India received a gift just before the election results, the US agency increased its credibility after 14 years

On the one hand, the entire atmosphere in India is electoral and the results will be known on June 4. On the other hand, good news has arrived for India and the Indo-American agency has given a great gift to the country. S&P Global Ratings has enhanced India’s credibility. The special thing is that the US agency has increased the country’s credibility after 14 years. Which will help in better promoting India’s economy in the world. It will also increase the ability to take loans. Let us also tell you what S&P Global Ratings has said in enhancing India’s credibility.
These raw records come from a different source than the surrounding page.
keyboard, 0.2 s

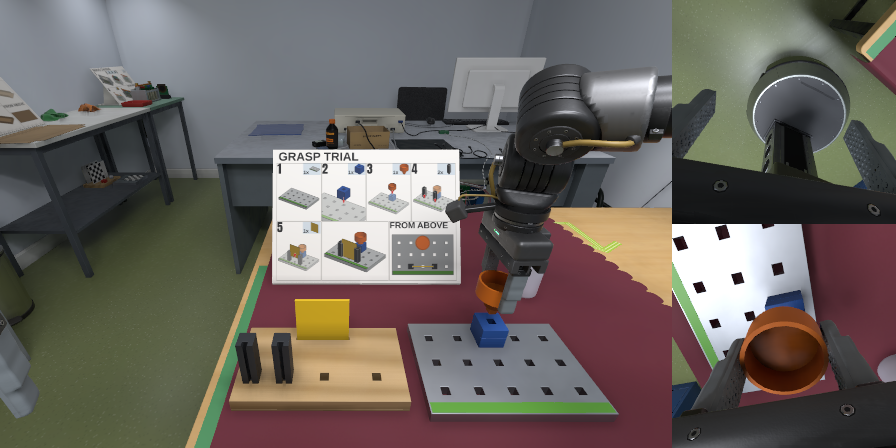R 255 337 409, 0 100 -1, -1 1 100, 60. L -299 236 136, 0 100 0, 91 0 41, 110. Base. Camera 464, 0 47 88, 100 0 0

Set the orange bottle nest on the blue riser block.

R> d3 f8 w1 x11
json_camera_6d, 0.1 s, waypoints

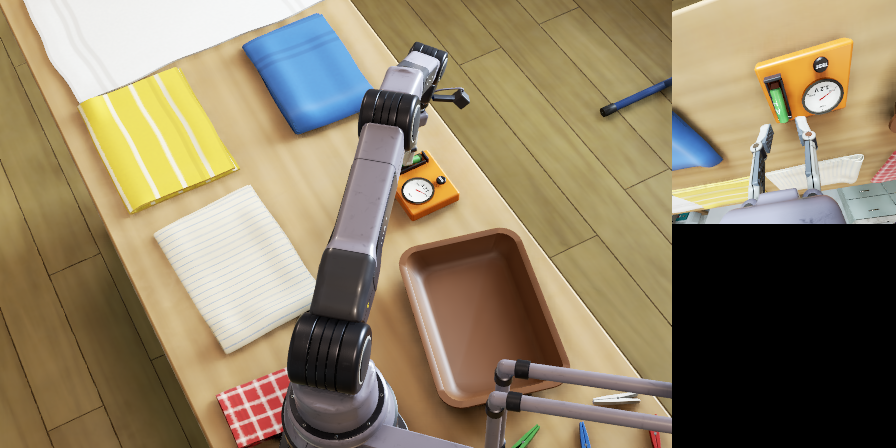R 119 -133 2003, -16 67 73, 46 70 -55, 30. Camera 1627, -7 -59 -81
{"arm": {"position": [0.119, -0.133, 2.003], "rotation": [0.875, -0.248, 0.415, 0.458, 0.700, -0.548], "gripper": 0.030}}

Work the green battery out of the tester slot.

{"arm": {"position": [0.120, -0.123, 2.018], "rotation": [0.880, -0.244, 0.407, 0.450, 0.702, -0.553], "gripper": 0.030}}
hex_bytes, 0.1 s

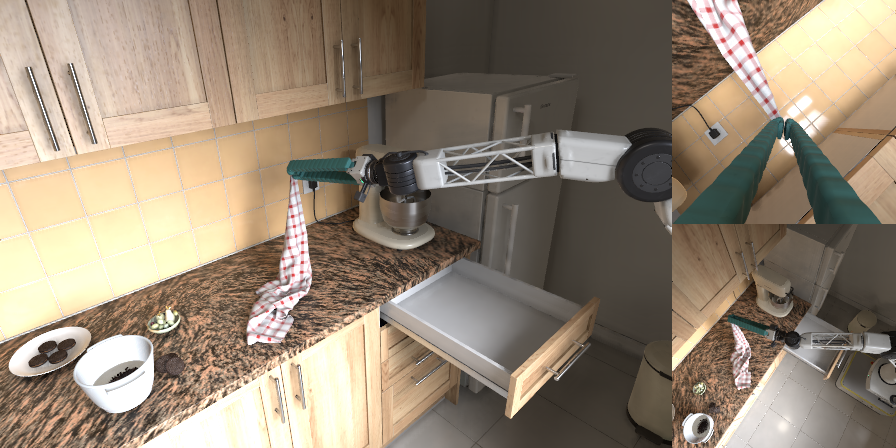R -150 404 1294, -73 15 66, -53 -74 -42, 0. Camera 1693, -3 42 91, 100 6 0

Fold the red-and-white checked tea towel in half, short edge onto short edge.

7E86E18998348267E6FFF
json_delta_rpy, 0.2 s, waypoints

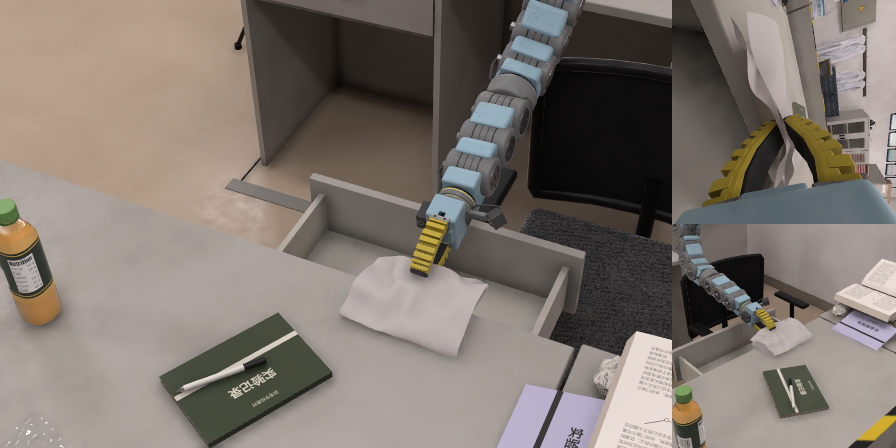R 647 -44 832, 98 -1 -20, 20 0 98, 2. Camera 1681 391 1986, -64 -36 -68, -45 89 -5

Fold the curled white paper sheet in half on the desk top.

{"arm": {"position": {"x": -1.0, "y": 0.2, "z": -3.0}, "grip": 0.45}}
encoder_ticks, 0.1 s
S&P Global increased its credibility

S&P Global Ratings has upgraded India’s credit rating from stable to positive. This change in India’s rating scenario has been made possible after a gap of 14 years due to strong growth, improved quality of public spending in the last five years and expectations of reforms and broad continuity in fiscal policies. S&P, however, has kept India’s sovereign rating at the lowest investment grade, BBB-. BBB- is the lowest rating in the investment category. The agency last raised the rating scenario from negative to stable in 2010.

There may be a new increase in two years.

The US agency said in a statement on Wednesday that if India adopts a cautious fiscal and monetary policy, which reduces the government’s rising debt and interest burden and increases combativeness on the economic front, then India’s credit rating will improve in the next 24 months. It can increase. S&P’s rating comes a week after the Reserve Bank of India (RBI) transferred a record dividend of Rs 2.10 lakh crore to the government.

This amount can be used to reduce the Centre's fiscal deficit. The rating is a means of measuring the risk level of a country's investment scenario. It also raises investors' awareness of the country's ability to pay its debt. Investors view these ratings as a measure of a country's creditworthiness and have an impact on the cost of borrowing.

More than 8 percent growth in the last three years

The agency estimates that the real GDP growth rate over the past three years has averaged 8.1 percent annually, which is the highest in the Asia-Pacific region. S&P said it could raise the rating if India's fiscal deficit narrows significantly and, as a result, general government debt falls below seven percent of GDP on a structural basis. S&P said the quality of government spending has improved over the past four or five years. Public investment and boosting consumption will lay the foundation for solid growth prospects over the next three or four years.